Outing the Bible 

The new queer theologians don't need your approval.

Page 6 of 8

As the author of Transgendered: Theology, Ministry, and Communities of Faith, Tanis now stands at the forefront of a small but growing community of transgender people who are entering the ministry. The Graduate Theological Union in Berkeley is home to several such seminarians. There is also a UCC congregation in San Francisco that has not only a large number of transgenderists, but even its own transgender choir. And if conservative members of the Episcopal Church couldn't abide the ordination as a bishop of Gene Robinson, a white man in a long-term relationship, one can only imagine their response to transgender candidates for the priesthood. "They'll have a little stroke and fall over and die," was how Johnson imagined it.

Although Tanis lives in Los Angeles, he often speaks in the Bay Area. Like many queer Christian thinkers, he has little patience for justifying his place in the church. But, then, transgender folk have a few more hurdles to clear than the typical queer Christian, if indeed such a person exists.

First off, there's this whole business of being somewhere between male and female. Genesis doesn't leave much wiggle room: God created Adam and Eve, right?

"God actually didn't originally create Adam and Eve," Tanis argued. "God created one being that became two beings, so you could argue that God's original plan was for one gender, and we messed it up."

In his book, Tanis writes that the original Hebrew meaning of Adam is the genderless earth creature. "It wasn't intended to mean a biological male," Tanis said. "Adam is too lonely to live on his/her/its own and required God to make another being to keep Adam company. So the root of our genderedness arises in our need for companionship. But that's not the same as saying God only intended for there to be two genders."

And if one reads the Bible closely, Tanis argues, Christians should be the first to embrace people who are neither male nor female, but exist somewhere else along the gender continuum.

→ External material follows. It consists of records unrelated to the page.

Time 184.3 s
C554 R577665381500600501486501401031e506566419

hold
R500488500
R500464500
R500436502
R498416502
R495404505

Consider the eunuchs, whom many transgenderists look to as their biblical forerunners. Without working genitals, eunuchs were certainly not men, but they weren't women either.

"There are eunuchs who have been so from birth, and there are eunuchs who have been made eunuchs by others, and there are eunuchs who have made themselves eunuchs for the kingdom of heaven," Jesus said in the Gospel according to Matthew. "Let anyone accept this who can."

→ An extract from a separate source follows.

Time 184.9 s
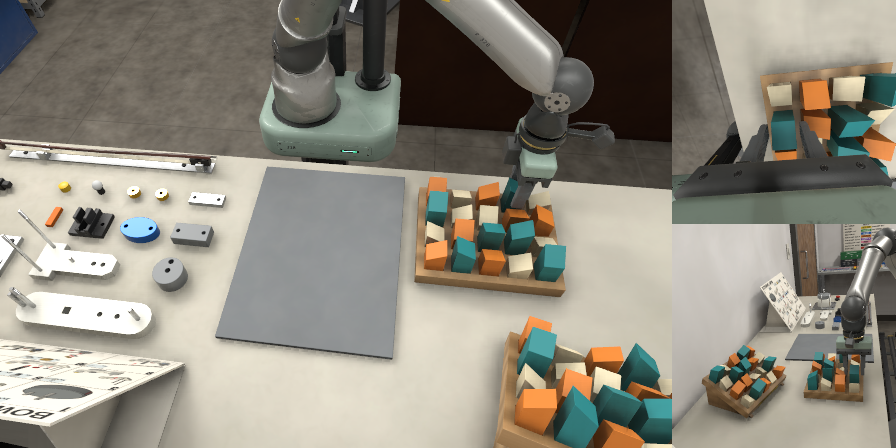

As with queers who view their own coming-out as a religious experience, Tanis' transition from female to male served only to reinforce his own faith. "Perhaps God created me as trans because I was spiritually intended to grow up as a girl child and experience what that means and then experience life as a man," he said. "What if that is my spiritual path? Jesus' level of acceptance models for us how we might deal with people who have gender differences."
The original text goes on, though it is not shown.